É, em resumo, nosso julgamento que, na ausência de uma razão mais particularizada e convincente para suas ações, o Estado não pode, consistentemente com a Primeira e Décima Quarta Emendas, fazer a simples exposição pública aqui envolvida deste único palavrão de um criminoso ofensa.

Curiosamente, uma das primeiras coisas que Cohen fez depois que o caso terminou foi retornar ao Tribunal do Condado e conversar com o juiz que originalmente o sentenciou. Desta reunião, Cohen declarou: "Eu poderia dizer que o juiz estava chateado com a decisão da Suprema Corte em meu favor ... Eu provavelmente o enfureei ainda mais quando pedi minha jaqueta de volta."

Infelizmente para Cohen, alguém havia misteriosamente perdido o casaco durante o processo, e por isso nunca foi devolvido.

Cohen mais tarde resumiria sua opinião sobre o resultado do caso, declarando,

Passei anos pensando se a decisão estava correta. Eu não era uma pessoa que usava muito palavrões e eu não achava que mulheres e crianças deviam ter visto essa língua na jaqueta. Eu não queria ser conhecido por contribuir para o que o presidente Ronald Reagan, a quem eu admirava, chamava de "movimento do discurso sujo". Quero dizer, havia crianças naquele tribunal. No entanto, cheguei à conclusão de que concordei com a decisão, simplesmente porque o governo não deveria ser capaz de decidir que discurso um indivíduo pode ou não pode falar. Isso seria uma ladeira bastante escorregadia.

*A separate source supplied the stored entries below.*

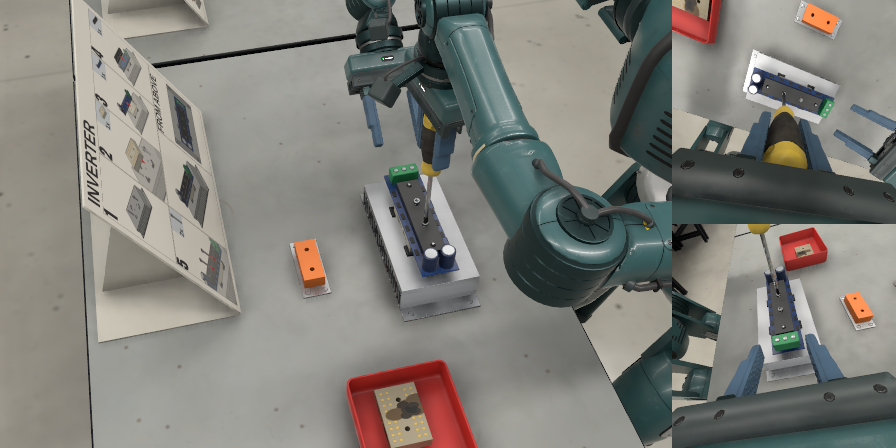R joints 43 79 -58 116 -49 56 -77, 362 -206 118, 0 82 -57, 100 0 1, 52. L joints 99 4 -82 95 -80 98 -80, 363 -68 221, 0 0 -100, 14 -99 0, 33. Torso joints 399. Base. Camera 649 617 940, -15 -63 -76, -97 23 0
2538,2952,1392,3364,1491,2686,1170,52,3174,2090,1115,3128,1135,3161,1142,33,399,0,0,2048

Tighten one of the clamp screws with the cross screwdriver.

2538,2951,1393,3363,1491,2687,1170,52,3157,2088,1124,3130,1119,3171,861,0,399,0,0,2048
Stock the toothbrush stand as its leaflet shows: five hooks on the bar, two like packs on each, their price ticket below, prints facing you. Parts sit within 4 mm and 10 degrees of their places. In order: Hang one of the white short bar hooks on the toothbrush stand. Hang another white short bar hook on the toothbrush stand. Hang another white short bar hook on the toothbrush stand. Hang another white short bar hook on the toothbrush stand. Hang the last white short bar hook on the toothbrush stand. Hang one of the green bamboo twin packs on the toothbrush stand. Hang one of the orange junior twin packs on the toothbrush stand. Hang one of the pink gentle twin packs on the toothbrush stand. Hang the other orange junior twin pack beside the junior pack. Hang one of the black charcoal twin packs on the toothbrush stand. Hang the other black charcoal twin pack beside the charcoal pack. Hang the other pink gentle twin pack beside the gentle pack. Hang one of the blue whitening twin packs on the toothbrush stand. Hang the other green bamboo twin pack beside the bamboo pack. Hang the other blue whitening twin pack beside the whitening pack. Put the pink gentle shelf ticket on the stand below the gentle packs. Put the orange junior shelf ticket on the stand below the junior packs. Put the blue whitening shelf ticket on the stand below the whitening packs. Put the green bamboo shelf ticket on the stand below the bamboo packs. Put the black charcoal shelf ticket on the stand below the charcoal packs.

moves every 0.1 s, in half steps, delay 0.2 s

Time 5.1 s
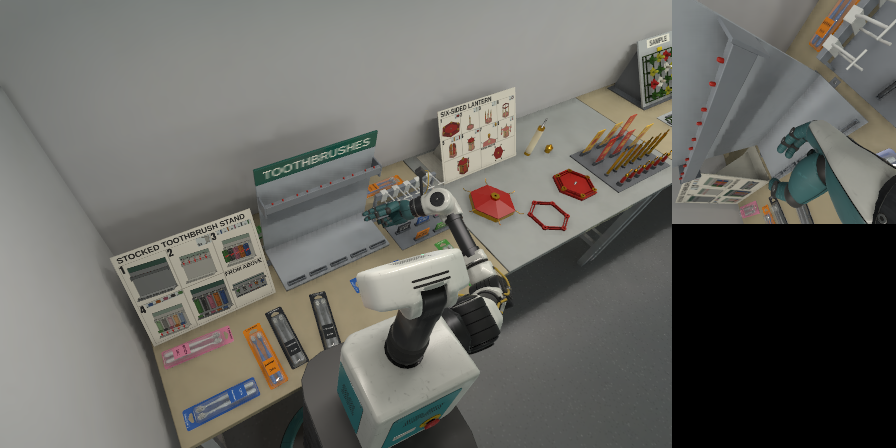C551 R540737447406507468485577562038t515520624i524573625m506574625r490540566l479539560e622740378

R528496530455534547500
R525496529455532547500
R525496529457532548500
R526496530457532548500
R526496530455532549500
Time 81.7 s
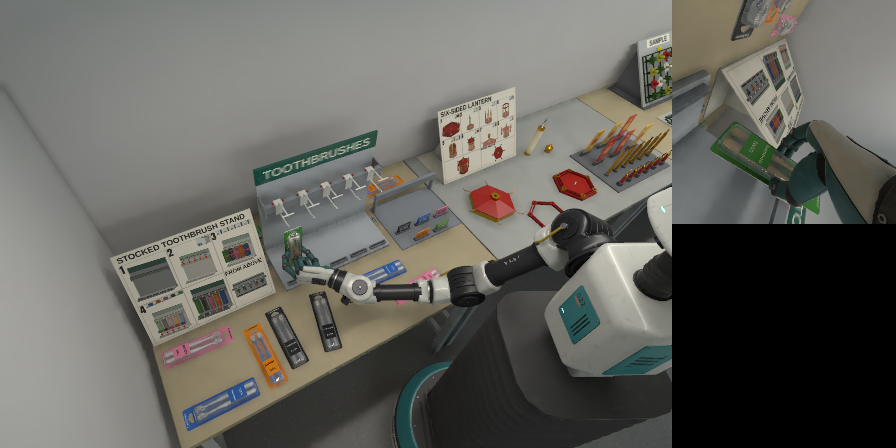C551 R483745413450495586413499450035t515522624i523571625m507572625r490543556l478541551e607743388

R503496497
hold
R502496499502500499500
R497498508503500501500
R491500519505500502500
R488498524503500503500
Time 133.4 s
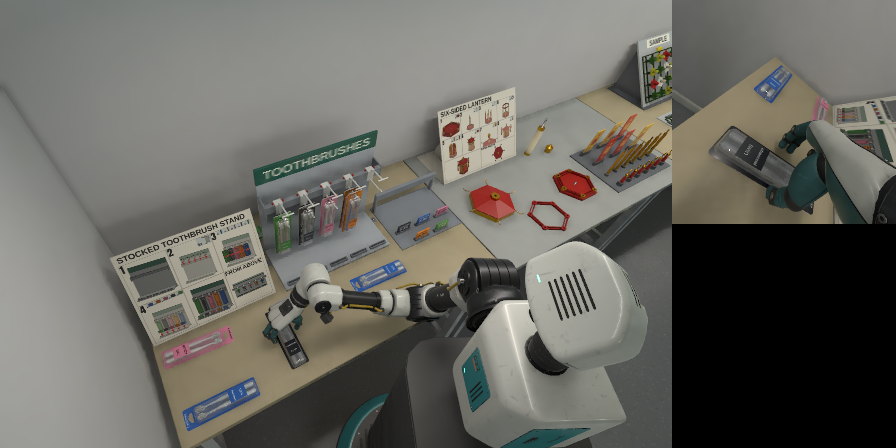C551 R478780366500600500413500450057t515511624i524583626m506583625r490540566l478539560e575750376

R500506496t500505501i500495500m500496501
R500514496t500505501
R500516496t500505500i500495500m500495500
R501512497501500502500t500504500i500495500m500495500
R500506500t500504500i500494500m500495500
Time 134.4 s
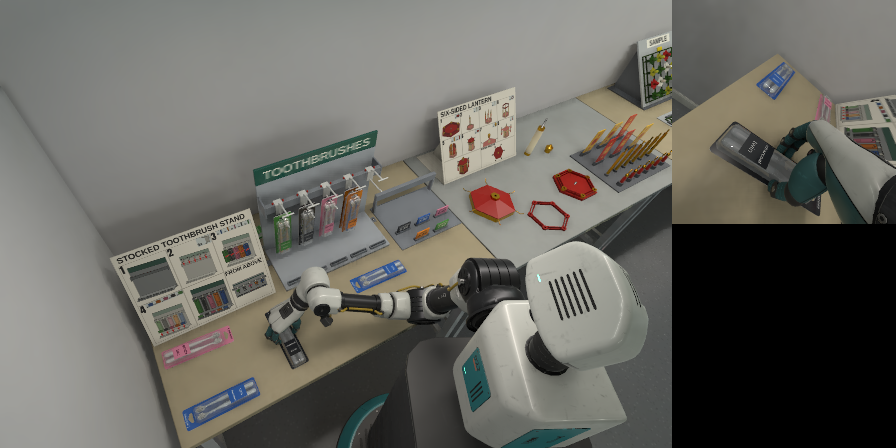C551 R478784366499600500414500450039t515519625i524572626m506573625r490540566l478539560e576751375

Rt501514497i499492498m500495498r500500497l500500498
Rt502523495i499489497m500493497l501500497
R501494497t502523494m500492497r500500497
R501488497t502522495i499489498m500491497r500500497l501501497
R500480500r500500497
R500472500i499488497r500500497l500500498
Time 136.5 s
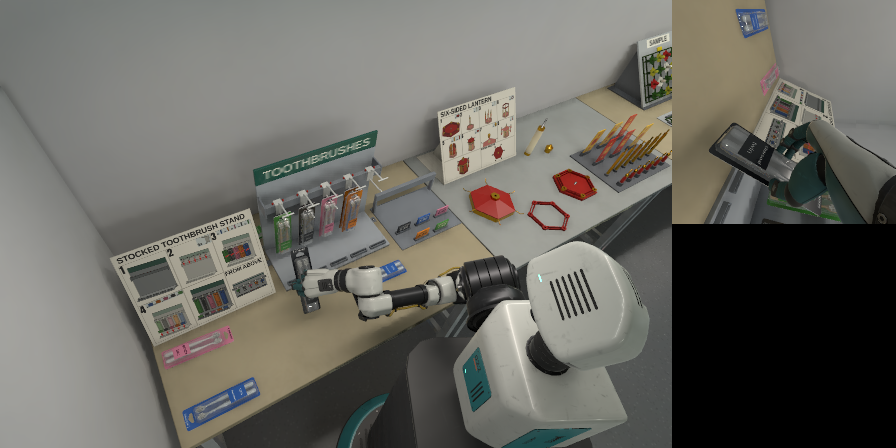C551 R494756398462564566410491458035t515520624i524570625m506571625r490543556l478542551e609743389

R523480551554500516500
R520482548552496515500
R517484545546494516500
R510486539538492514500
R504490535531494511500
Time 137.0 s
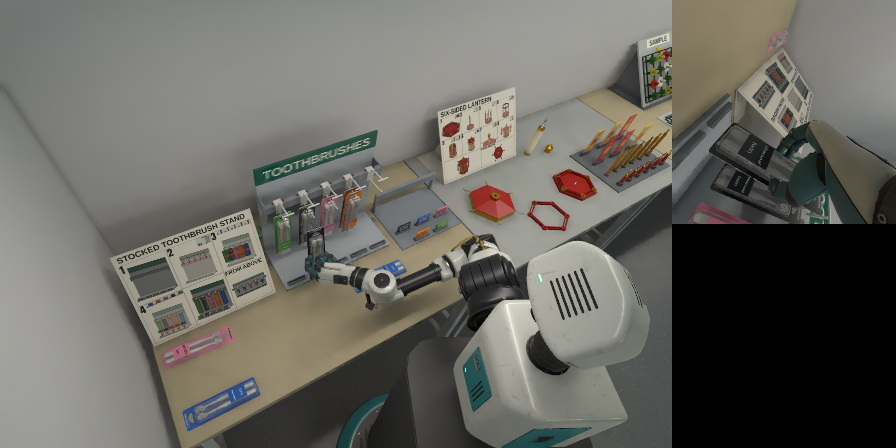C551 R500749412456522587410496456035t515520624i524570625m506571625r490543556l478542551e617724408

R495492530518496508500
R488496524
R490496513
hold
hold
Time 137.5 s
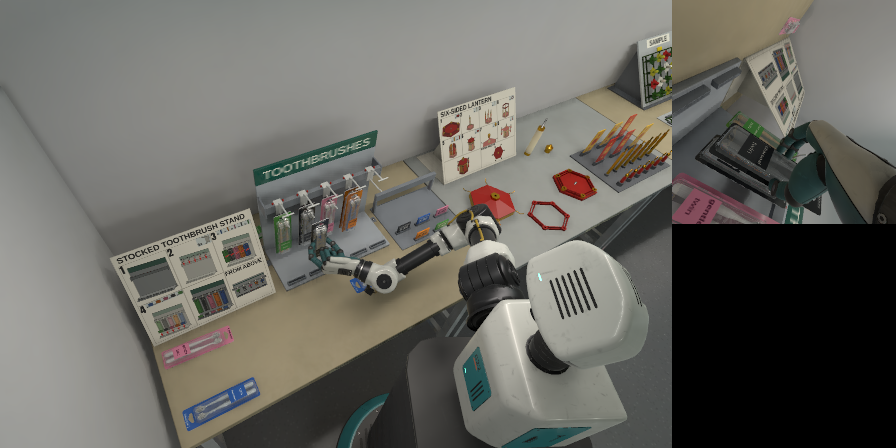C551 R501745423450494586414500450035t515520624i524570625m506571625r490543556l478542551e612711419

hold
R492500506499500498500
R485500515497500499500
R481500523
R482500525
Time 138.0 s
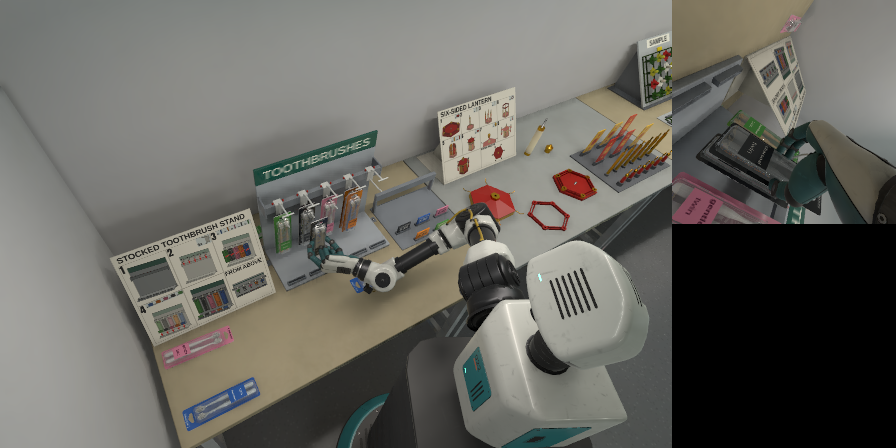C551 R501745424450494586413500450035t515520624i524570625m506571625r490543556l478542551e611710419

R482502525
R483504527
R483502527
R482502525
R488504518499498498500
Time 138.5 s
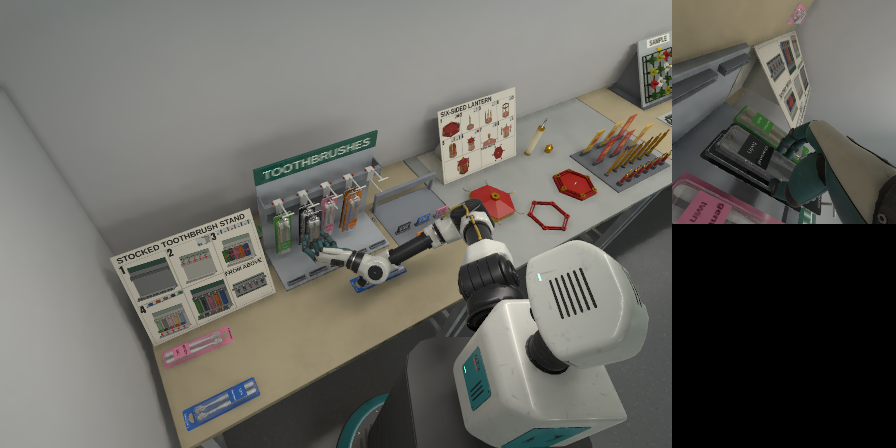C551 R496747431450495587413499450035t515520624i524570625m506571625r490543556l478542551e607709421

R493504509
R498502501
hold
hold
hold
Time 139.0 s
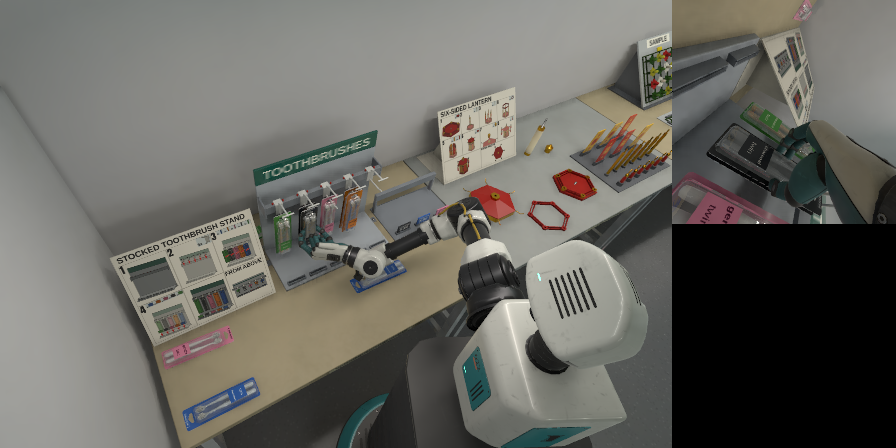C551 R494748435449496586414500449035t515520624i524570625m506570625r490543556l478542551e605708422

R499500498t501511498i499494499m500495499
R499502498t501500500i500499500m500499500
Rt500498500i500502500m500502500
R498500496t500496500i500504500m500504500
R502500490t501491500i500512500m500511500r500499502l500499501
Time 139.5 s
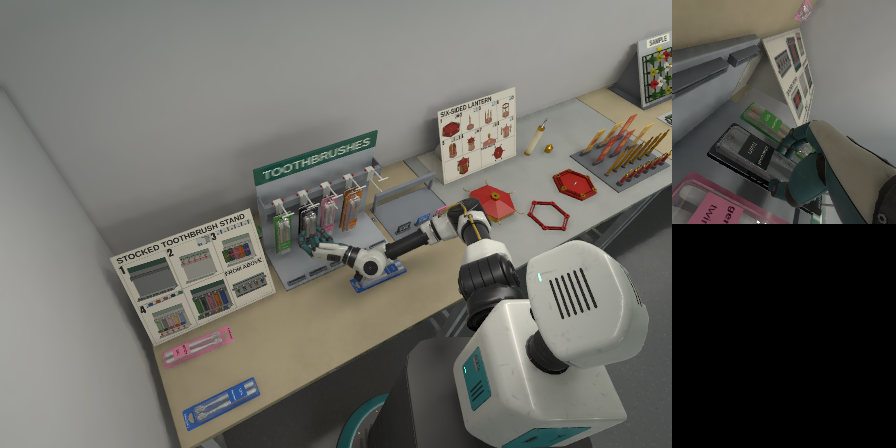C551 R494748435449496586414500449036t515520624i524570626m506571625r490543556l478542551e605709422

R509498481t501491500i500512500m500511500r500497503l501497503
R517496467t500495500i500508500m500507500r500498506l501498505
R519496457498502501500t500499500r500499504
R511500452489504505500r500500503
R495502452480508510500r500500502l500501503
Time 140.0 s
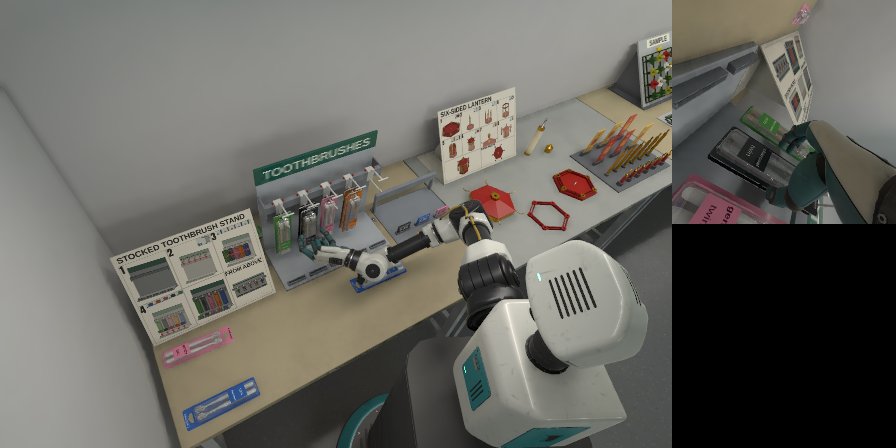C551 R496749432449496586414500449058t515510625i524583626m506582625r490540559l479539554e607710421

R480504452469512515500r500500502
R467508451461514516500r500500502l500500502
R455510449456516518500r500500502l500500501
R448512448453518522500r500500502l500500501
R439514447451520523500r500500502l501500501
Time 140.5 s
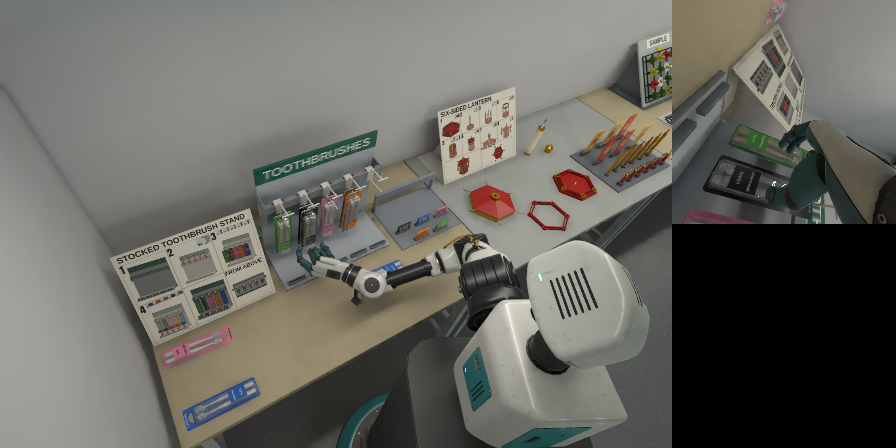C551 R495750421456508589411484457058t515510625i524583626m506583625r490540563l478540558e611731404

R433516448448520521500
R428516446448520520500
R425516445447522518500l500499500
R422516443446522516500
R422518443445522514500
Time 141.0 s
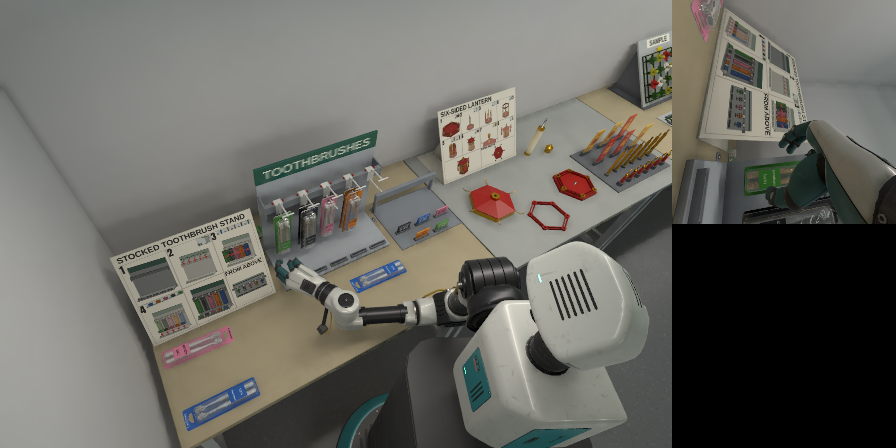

Dada a sua posição em palavrões, você pode estar se perguntando como ele estava vestindo a jaqueta ofensiva em primeiro lugar. Cohen afirma isso: “Eu tive um Ph.D. em festas naqueles dias ”, e uma garota que ele conheceu em uma festa na noite anterior tinha simplesmente estampado as palavras em sua jaqueta quando ele estava bêbado. “Eu nem vi o texto na jaqueta até a manhã antes de eu ir ao tribunal para testemunhar em nome de um conhecido. Eu era e sou uma pessoa patriótica ”.